The sixth volume of this series, edited by Janko Herak DSc, was presented at the CHF. The series is published by CAS Zagreb with co-publisher the Croatian Heritage Foundation. The book was reviewed by academicians Dragan Dekaris and Vladimir Paar. This valuable work is supported by grants from the Croatian Ministry of Science, Education and Sports and the Foundation of the Croatian Academy of Sciences and Arts.

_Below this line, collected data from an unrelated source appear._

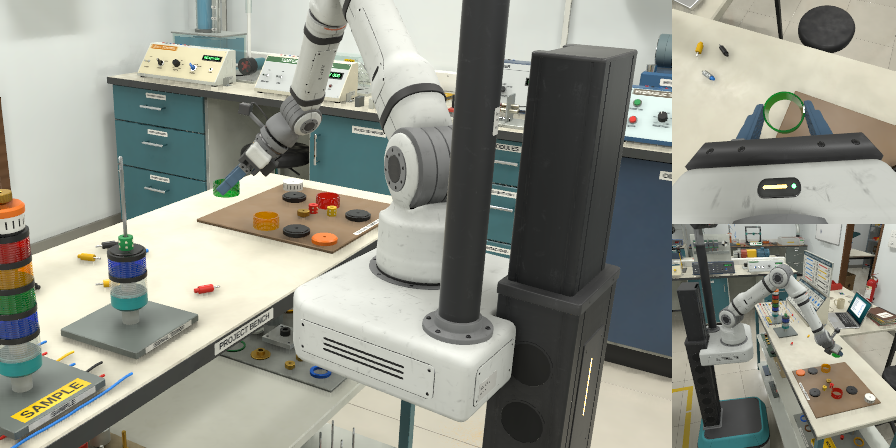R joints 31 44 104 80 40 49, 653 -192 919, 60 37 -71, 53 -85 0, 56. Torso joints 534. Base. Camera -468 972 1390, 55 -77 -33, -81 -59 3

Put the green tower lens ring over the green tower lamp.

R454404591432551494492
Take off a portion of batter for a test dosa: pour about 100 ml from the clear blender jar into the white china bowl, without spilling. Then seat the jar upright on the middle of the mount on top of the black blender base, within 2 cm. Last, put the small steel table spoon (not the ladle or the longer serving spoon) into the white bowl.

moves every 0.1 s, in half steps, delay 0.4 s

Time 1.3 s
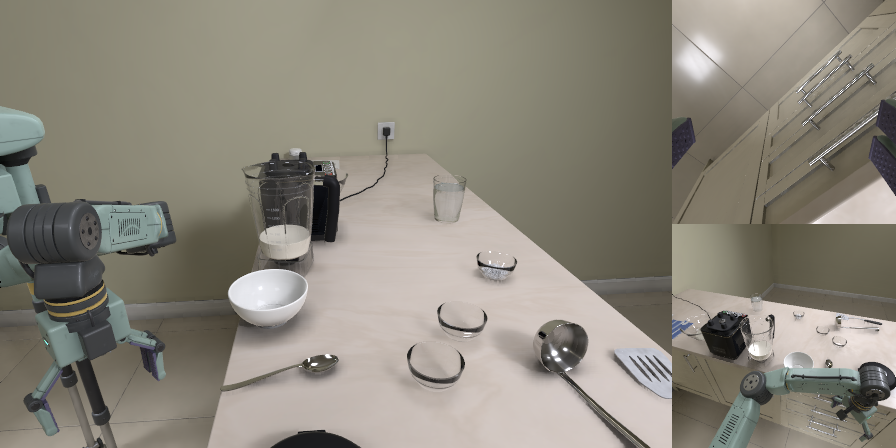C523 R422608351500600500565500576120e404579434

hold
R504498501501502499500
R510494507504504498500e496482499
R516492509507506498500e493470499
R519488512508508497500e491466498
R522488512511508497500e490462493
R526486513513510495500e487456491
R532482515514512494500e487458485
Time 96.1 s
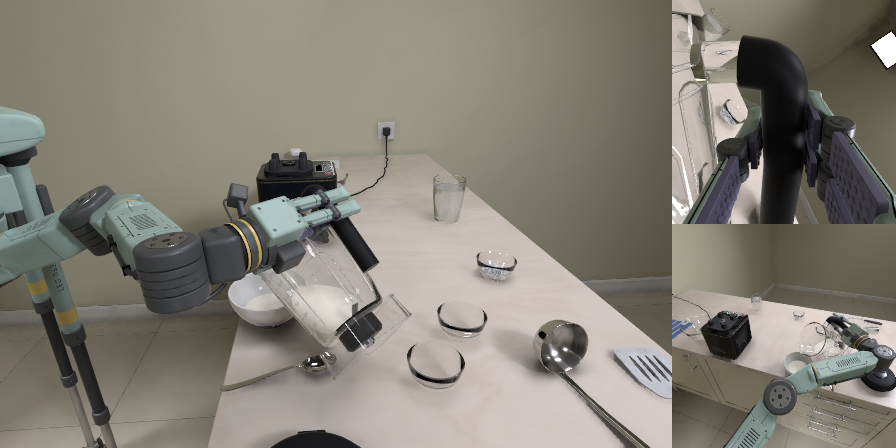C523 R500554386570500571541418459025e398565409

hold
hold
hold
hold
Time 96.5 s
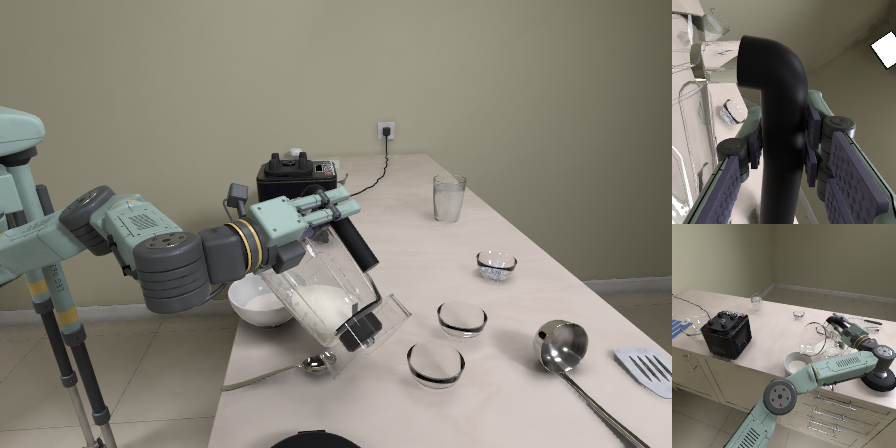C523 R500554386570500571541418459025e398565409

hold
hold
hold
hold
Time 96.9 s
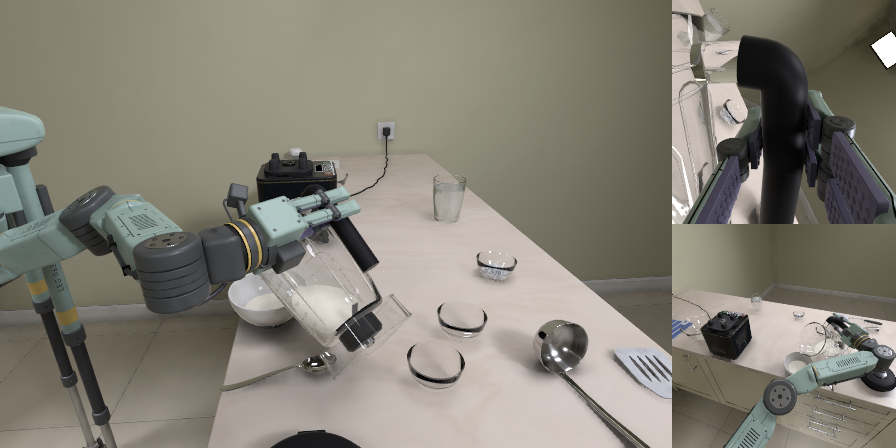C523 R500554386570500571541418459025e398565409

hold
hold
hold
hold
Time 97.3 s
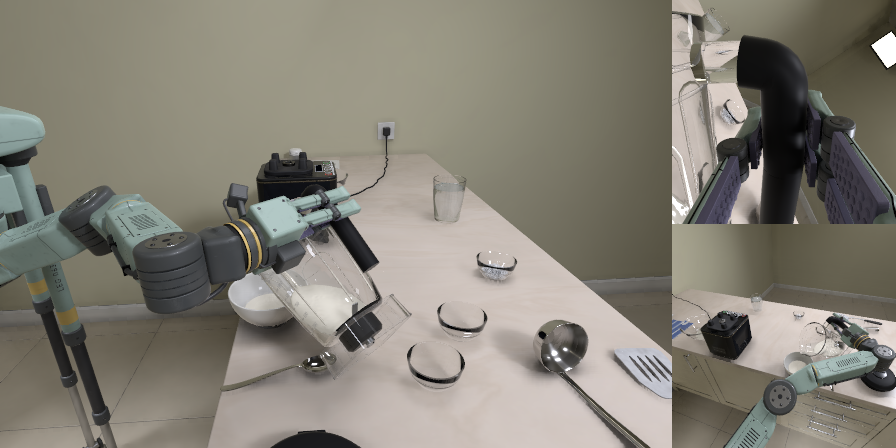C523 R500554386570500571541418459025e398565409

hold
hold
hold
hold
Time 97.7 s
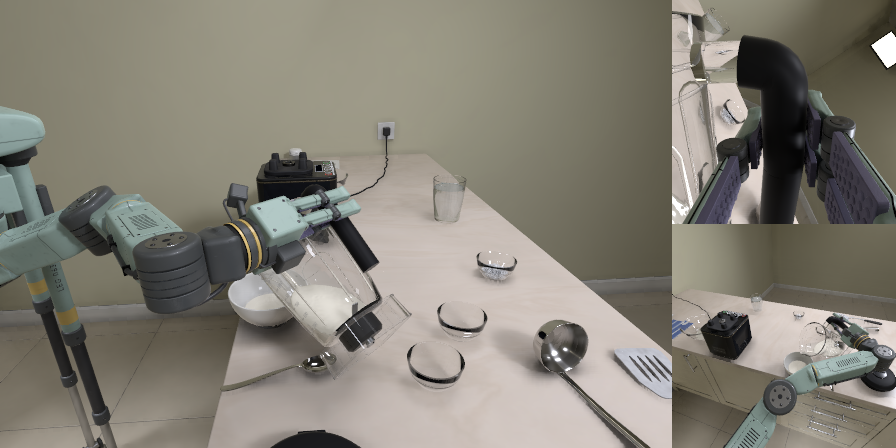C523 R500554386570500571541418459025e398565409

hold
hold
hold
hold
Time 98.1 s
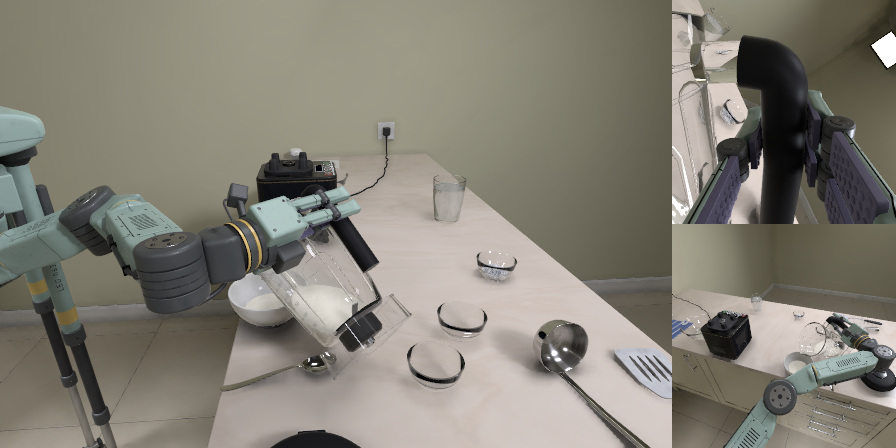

The sixth volume of the Distinguished Croatian Scientists in the World series, edited by Janko Herak DSc, was presented at the Croatian Heritage Foundation on 30 October. The series is published by the Croatian-American Society of Zagreb with co-publisher the Croatian Heritage Foundation. The book was reviewed by academicians Dragan Dekaris and Vladimir Paar, and features a cover by Krešimir Haluga. This valuable work is supported by grants from the Croatian Ministry of Science, Education and Sports and the Foundation of the Croatian Academy of Sciences and Arts. The many who gathered for the presentation were greeted by CHF director Marin Knezović, Gabriel Herceg Sarajlić, head of the department for international cooperation, EU programs and projects on behalf of Minister Željko Jovanović and by Marina Ljubišić, president of the Croatian-American Society. The book was presented by CAS president Marina Ljubišić, academicians Dragan Dekaris and Vladimir Paar, and by Janko Herak DSc, the editor of this valuable book. The presentation of the book was moderated by Vesna Kukavica, head of the CHF publishing department.
This bilingual collection on 182 pages contains eight papers on eight of our top natural scientists that have achieved affirmation in foreign centres of excellence, from the United States and Canada to European countries. “Here we describe the scientific and professional achievements of eight scientists from the fields of mathematics, physics, astronomy and biomedicine, born and educated in Croatia (where some also earned their doctorates). They have all earned an international reputation, or at least made major steps in this direction, in the United States,” editor Herak noted in the preface to the book. He also expressed his hope that there would be a commitment and opportunity to continue studying this segment of Croatian science in the future, and that it would be committed to paper.
The co-authors who write about these fascinating scientific careers are renowned experts in the homeland: academician in the field of mathematics Sibe Mardešić; award-winning young mathematician and senior lecturer Josip Tambača DSc from the University of Zagreb’s Faculty of Science; physicist Miroslav Furić DSc; astronomer Krešimir Pavlovski DSc; academician in the field of engineering and a professor of the Faculty of Electrical Engineering and Computing Hrvoje Babić; Jelena Filipović Grčić DSc of the Faculty of Pharmacy and Biochemistry; Vlatko Silobrčić, an academician in the field of the medical sciences; the current president of the Croatian Academy of Sciences and Arts Zvonko Kusić; and two articles penned by the editor of this series Janko Herak.
Janko Herak’s excellent volume describes the following scientists: Mladen Bestvina –of mathematics at the University of Utah, Salt Lake City, a world renowned expert in mathematical topology; Sunčica Čanić– professor at the University of Houston, director of the Center for Mathematical Biosciences; Ivan Đikić– professor at the Johann Wolfgang Goethe University in Frankfurt, director of the Institute for Biochemistry and director of the Institute of Molecular Life Sciences in Frankfurt; Željko Ivezić– professor at the University of Washington in Seattle, one of the most fruitful astrophysicists in the world and chair of the Science Council at the billion-dollar Large Synoptic Survey Telescope (LSST) project; the late Josip Matovinović – former professor of internal medicine at the University of Michigan (Ann Arbor), the founder of the Croatian endocrinology and a world expert in goitre; Dušica Maysinger – a professor at the prestigious McGill University in Montreal, known for studying the interaction of nanostructures with living cells and the application of nanostructures in pharmacy and medicine; Dinko Počanić – professor at the University of Virginia (Charlottesville) and a renowned expert on the boundary between nuclear physics and elementary particle physics, known for highly accurate measurements in nuclear reactions; and Veljko Radeka, a long-time leader in the Instrumentation Division at Brookhaven National Laboratory (USA), acclaimed for the creation of instrumentation in nuclear physics and particle physics. His division develops optical sensors for LSST astronomy project!